Il Biodistretto al Feccia Fest: quando il cibo diventa esperienza, comunità e futuro

Il 24 e 25 luglio saremo al Feccia Fest, il festival dedicato ai giovani tra i 18 e i 28 anni che nasce tra i boschi del Parco di Monte Sole, negli spazi della foresteria dell'azienda biodinamica Al di là del Fiume di Marzabotto.

Non è un festival sull'agricoltura. È un festival che usa l'agricoltura per parlare di futuro, comunità, relazioni e possibilità. Ed è anche per questo che abbiamo scelto di esserci.

Per due giorni ragazze e ragazzi vivranno insieme un'esperienza fatta di incontri, laboratori, musica, cultura e momenti di condivisione. Al centro c'è una domanda semplice ma importante: come possiamo immaginare un modo diverso di abitare il mondo, prendendoci cura della terra e delle persone?

Una domanda che sentiamo profondamente nostra.

Due laboratori per mettere le mani in pasta

Il Biodistretto sostiene i workshop di sabato 25 luglio, guidati da due realtà che fanno parte della nostra comunità e che ogni giorno trasformano il lavoro agricolo in cultura, conoscenza e cura.

Alle 15.00 il Forno Calzolari accompagnerà i partecipanti in una dimostrazione pratica di panificazione con lievito madre. Non sarà soltanto un laboratorio sul pane, ma un'occasione per raccontare il valore dei grani antichi autoctoni, della biodiversità e di una filiera agricola capace di custodire il territorio.

Alle 16.00 sarà invece la volta della Fattoria La Pulcina, dove Marco Bondioli guiderà la realizzazione dal vivo di un formaggio. Attraverso il gesto del fare si parlerà di qualità del latte, allevamento, biodiversità e si proverà a sfatare alcuni dei falsi miti più diffusi sull'alimentazione.

Due esperienze semplici e concrete, che raccontano un'idea di agricoltura artigiana fatta di conoscenze, pazienza e relazioni.

Un festival che parla la nostra lingua

Il manifesto del Feccia Fest racconta di una generazione che vuole trasformare ciò che viene considerato uno scarto in una possibilità. Una metafora che nasce dalla fermentazione del vino e che diventa un invito a costruire comunità invece che competizione.
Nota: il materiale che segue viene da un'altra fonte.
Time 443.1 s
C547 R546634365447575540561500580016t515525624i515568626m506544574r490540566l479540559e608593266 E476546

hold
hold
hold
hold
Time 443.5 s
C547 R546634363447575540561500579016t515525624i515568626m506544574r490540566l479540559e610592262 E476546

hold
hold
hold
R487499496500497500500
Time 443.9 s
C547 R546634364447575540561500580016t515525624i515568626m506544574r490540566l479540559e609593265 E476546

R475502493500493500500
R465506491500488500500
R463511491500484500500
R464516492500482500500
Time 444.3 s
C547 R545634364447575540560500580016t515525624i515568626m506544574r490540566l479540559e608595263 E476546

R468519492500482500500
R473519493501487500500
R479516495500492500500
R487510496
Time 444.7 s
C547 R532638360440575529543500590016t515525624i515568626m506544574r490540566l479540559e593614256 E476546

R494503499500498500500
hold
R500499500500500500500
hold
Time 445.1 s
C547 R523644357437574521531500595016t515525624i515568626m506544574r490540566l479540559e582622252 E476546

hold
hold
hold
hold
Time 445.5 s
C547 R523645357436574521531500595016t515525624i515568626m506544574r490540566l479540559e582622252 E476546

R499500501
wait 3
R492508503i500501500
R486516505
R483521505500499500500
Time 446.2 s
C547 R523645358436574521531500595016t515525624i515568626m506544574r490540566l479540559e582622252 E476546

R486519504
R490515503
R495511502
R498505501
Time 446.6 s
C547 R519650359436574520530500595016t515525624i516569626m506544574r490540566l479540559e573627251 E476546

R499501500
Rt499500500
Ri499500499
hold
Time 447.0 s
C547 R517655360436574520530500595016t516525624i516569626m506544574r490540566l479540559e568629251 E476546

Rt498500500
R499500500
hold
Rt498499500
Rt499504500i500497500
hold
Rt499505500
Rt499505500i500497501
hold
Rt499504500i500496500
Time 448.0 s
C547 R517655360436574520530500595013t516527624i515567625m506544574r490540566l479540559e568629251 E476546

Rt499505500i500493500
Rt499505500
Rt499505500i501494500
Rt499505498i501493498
Anche noi crediamo che il futuro dei territori passi da qui: dalla capacità di creare legami, condividere saperi, coltivare biodiversità e offrire ai più giovani occasioni per conoscere da vicino chi produce cibo con responsabilità e rispetto.

Per questo siamo felici di sostenere un'iniziativa che mette al centro non solo l'agricoltura, ma la sua dimensione culturale e sociale.

Perché la terra non produce soltanto cibo.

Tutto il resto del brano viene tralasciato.